Shyyan: Naja. Vor der Covid-19-Pandemie gab es natürlich zahlreiche traditionelle Lesungen, doch diese wanderten sehr schnell ins Internet, wie ja überall. Wenn ich meinen Roman betrachte, ist es schon so, dass ich durch den European Union Prize for Literature eine stärkere Aufmerksamkeit erhalten habe. Ich bekam danach noch zwei wichtige ukrainische Literaturpreise, den Lit-Accent sowie den Publikumspreis eines nationalen Fernsehsenders. Der ukrainische Markt ist insgesamt relativ schwierig für Print, auch für Zeitschriften. Um sich eine kommerzielle Literaturzeitschrift leisten zu können, müsste man schon ein sehr großer Verlag sein. Ich glaube, das ist in der Ukraine unrealistisch. Es ist sehr schwierig solche Projekte zu finanzieren. Online-Medien machen das natürlich einfacher. Dort wurde mein Buch auch in vielen Formaten vorgestellt. Es gab Videos dazu sowie Besprechungen. Es gibt auch einen starken Trend in Richtung Illustration und Design. Viele Dichter/innen arbeiten in diesen hybriden Formen, einfach weil es ein größeres Publikum erreicht.

Campbell: In einem anderen Gespräch hast Du mir einmal erzählt, dass Du momentan ukrainische Literatur aus dem frühen 20. Jahrhundert liest. Du hast gesagt, Du findest darin viele Themen und Fragen, die auch jetzt noch relevant sind. Spürst Du aber auch Differenzen, einen Bruch? Ist jetzt etwas grundsätzlich anders als für frühere Generationen?

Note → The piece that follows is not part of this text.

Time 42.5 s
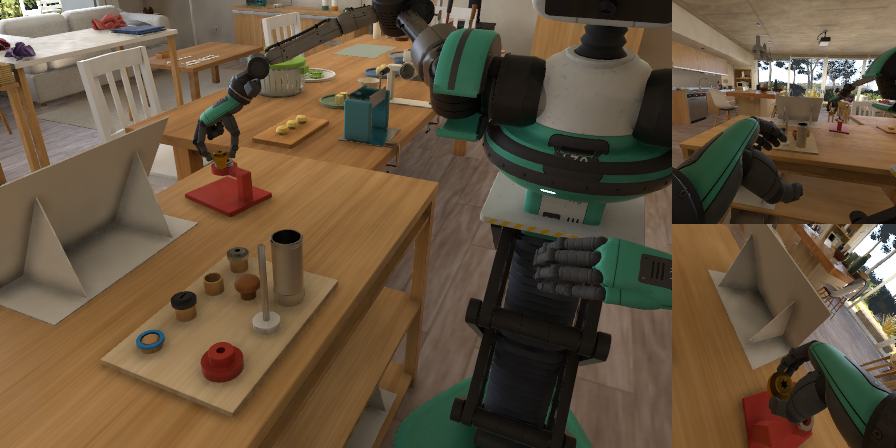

Shyyan: In der sowjetischen Periode – in der sowjetischen Tradition, wenn es so etwas überhaupt gab – war das Schreiben sehr stark an Propaganda orientiert. Sicherlich waren die Leute kreativ. Manchmal waren ihre Texte auch toll geschrieben. Aber sie versuchten im Großen und Ganzen die Zensur zu umgehen oder zu vermeiden, dass sie in den Knast wandern würden. Es gab nichts dazwischen. Um diesen Ton zu treffen, musstest Du die Propaganda verinnerlichen und Dinge sehr positiv beschreiben. So wie heute auf Instagram. Alles musste im rechten Licht erscheinen, alles musste positiv sein. Wer nicht der Ideologie entsprach, wurde als schlechter Charakter dargestellt. Für uns heute nach dem Ende dieser Ära kehrt die Möglichkeit zurück, ehrlich zu sein. Nachdem das Verbot, bestimmte Autor/innen zu lesen, aufgehoben worden ist, kamen wieder Texte zum Vorschein, in denen auch die menschliche Widersprüchlichkeit zum Ausdruck kommt. Es war einfach cool, etwa eine Geschichte zu lesen über einen echten Menschen, der durch ähnliche Verwandlungen geht, sich ähnliche Fragen stellt, ähnlichen gesellschaftlichen Zwängen ausgesetzt ist oder vor ähnlichen existenziellen Herausforderungen steht wie man selbst. Daher, denke ich, sobald die Propaganda vom Tisch genommen wird, erkennt man wieder jenes gemeinsame Band, das alle Menschen über Zeit und Raum zusammenhält.